Can someone explain why? Thanks in advance!
 A: If $1\leq p\leq\infty$, then yes, both are norms.
The ordinary $\ell^p$ norm can decrease with $p$. E.g., Consider $(1,1)$ in $\mathbb{R}^2$. (And as Theo shows in his answer, the $\ell^p$ norm is always nonincreasing.)
Both norms can be seen as $L^p$ norms on $\mathbb{R}^n$ considered as functions on an $n$-point measure space.  For the generalized mean, each point has measure $\frac{1}{n}$, so that the space is normalized to have measure $1$, making it a "probability space".  For the ordinary $\ell^p$ norm, each point has measure $1$.  It is true in general for probability spaces that the $L^p$ norm increases with $p$.  This almost never holds for spaces of measure greater than $1$, as can be seen by taking a characteristic function of a set of finite measure greater than $1$.  On the other hand, having the $L^p$ norm decrease with $p$ is also atypical, and happens only when there are no sets of positive measure less than $1$ (again consider a characteristic function).

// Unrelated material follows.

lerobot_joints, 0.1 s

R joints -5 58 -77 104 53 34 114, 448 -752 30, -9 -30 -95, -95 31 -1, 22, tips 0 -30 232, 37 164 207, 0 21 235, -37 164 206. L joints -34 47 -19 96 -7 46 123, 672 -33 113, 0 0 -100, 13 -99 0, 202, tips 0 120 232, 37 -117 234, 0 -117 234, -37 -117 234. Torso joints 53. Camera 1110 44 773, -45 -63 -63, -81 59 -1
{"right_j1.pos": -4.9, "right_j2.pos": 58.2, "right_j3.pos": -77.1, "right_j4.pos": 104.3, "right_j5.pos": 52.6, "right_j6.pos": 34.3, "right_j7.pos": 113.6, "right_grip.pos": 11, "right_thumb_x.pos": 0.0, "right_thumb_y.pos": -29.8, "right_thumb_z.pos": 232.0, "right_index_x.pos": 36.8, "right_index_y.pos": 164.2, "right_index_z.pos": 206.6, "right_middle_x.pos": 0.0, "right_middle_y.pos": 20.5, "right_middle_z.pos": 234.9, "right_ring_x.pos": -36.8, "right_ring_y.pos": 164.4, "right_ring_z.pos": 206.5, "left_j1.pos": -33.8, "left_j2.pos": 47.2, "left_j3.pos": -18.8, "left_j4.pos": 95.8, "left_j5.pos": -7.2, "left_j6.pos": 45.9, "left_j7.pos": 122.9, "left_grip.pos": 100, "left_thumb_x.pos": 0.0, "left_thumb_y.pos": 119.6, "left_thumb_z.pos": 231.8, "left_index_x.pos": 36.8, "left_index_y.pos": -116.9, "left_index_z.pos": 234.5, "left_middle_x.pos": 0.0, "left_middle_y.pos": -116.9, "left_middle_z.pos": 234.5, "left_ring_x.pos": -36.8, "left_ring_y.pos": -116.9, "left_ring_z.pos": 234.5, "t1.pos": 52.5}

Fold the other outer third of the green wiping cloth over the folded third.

Since I now see that you want to consider infinite sequences, I'll say a few words on generalized means for that case.  For each sequence of weights $w_1,w_2,\ldots$ consisting of positive numbers summing to $1$, you can define the generalized mean with exponent $p$ by $(w_1|x_1|^p+w_2|x_2|^p+\cdots)^{1/p}$.  The set of all sequences $(x_1,x_2,\ldots)$ with finite mean forms the $L^p$ space of a countable measure space with total measure $1$, if you like thinking of it that way.  It will contain the ordinary $\ell^p$ space.
A: For $p \geq 1$ the generalized mean defines a norm, because it is the $\ell^{p}$-norm only up to a factor $\sqrt[p]{n}$.
However, if $p \lt 1$, the generalized mean (and also the $\ell^{p}$-expression) don't define a norm because the set $\|x\|_{p} \leq 1$ is not convex: if $x_{i} \geq 0$ and $y_{i} \geq 0$ for all $i$ then $\|x + y\|_{p} \geq \|x\|_{p} + \|y\|_{p}$!
If $p \leq q$ then $\|x\|_{q} \leq \|x\|_{p}$. To see this, note that both sides of the inequality are invariant by multiplication with a positive real number, so we may take without loss of generality an $x$ with $\|x\|_{p} = 1$. Then $\|x\|_{q}^{q} = \sum_{j = 1}^{n} |x_{j}|^{q} \leq \sum_{j = 1}^{n} |x_{j}|^{p} = 1$ this is because for $t \leq 1$ and $p \leq q$ we have $t^{q} \leq  t^{p}$.
I don't understand what you ask about the sequence space.
A: The power mean is defined as (for $p \geq 1$): $$M_p(a_{1}, \dots, a_n) = \left(\frac{1}{n} \sum_{i=1}^{n} a_{i}^{p} \right)^{1/p}$$.
The $\ell_p$ norm is defined as follows (for $p \geq 1$): $$ \left(\sum_{i=1}^{n} |x_i|^{p} \right)^{1/p}$$ If we let $x_i = \frac{a_i}{\sqrt[p]{n}}$ then we can view the generalized mean as a norm.